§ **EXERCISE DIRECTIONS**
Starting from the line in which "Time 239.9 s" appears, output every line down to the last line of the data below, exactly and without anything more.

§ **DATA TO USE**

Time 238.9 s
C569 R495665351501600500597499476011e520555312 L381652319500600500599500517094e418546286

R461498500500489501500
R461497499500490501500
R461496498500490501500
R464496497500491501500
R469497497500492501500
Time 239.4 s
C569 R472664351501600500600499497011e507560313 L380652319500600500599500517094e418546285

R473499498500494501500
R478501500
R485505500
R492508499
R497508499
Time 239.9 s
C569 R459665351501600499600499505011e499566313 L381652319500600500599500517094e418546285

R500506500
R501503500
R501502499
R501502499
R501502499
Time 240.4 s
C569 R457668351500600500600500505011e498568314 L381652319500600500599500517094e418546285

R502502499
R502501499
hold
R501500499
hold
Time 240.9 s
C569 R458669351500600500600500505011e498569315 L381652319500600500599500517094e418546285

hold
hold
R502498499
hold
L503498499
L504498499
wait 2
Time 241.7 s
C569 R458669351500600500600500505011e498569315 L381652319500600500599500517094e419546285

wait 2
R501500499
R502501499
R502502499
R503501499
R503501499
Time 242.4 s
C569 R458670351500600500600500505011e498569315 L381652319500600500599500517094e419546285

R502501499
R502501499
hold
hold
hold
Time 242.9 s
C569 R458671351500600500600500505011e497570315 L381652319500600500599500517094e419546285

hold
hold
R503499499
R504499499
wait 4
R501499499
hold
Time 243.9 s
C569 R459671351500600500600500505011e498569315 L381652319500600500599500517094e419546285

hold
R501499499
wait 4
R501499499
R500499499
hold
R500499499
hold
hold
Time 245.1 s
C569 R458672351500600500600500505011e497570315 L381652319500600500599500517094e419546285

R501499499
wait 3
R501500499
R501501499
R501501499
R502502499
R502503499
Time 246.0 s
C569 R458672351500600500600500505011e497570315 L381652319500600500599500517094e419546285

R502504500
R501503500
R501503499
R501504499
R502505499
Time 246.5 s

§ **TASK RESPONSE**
Time 239.9 s
C569 R459665351501600499600499505011e499566313 L381652319500600500599500517094e418546285

R500506500
R501503500
R501502499
R501502499
R501502499
Time 240.4 s
C569 R457668351500600500600500505011e498568314 L381652319500600500599500517094e418546285

R502502499
R502501499
hold
R501500499
hold
Time 240.9 s
C569 R458669351500600500600500505011e498569315 L381652319500600500599500517094e418546285

hold
hold
R502498499
hold
L503498499
L504498499
wait 2
Time 241.7 s
C569 R458669351500600500600500505011e498569315 L381652319500600500599500517094e419546285

wait 2
R501500499
R502501499
R502502499
R503501499
R503501499
Time 242.4 s
C569 R458670351500600500600500505011e498569315 L381652319500600500599500517094e419546285

R502501499
R502501499
hold
hold
hold
Time 242.9 s
C569 R458671351500600500600500505011e497570315 L381652319500600500599500517094e419546285

hold
hold
R503499499
R504499499
wait 4
R501499499
hold
Time 243.9 s
C569 R459671351500600500600500505011e498569315 L381652319500600500599500517094e419546285

hold
R501499499
wait 4
R501499499
R500499499
hold
R500499499
hold
hold
Time 245.1 s
C569 R458672351500600500600500505011e497570315 L381652319500600500599500517094e419546285

R501499499
wait 3
R501500499
R501501499
R501501499
R502502499
R502503499
Time 246.0 s
C569 R458672351500600500600500505011e497570315 L381652319500600500599500517094e419546285

R502504500
R501503500
R501503499
R501504499
R502505499
Time 246.5 s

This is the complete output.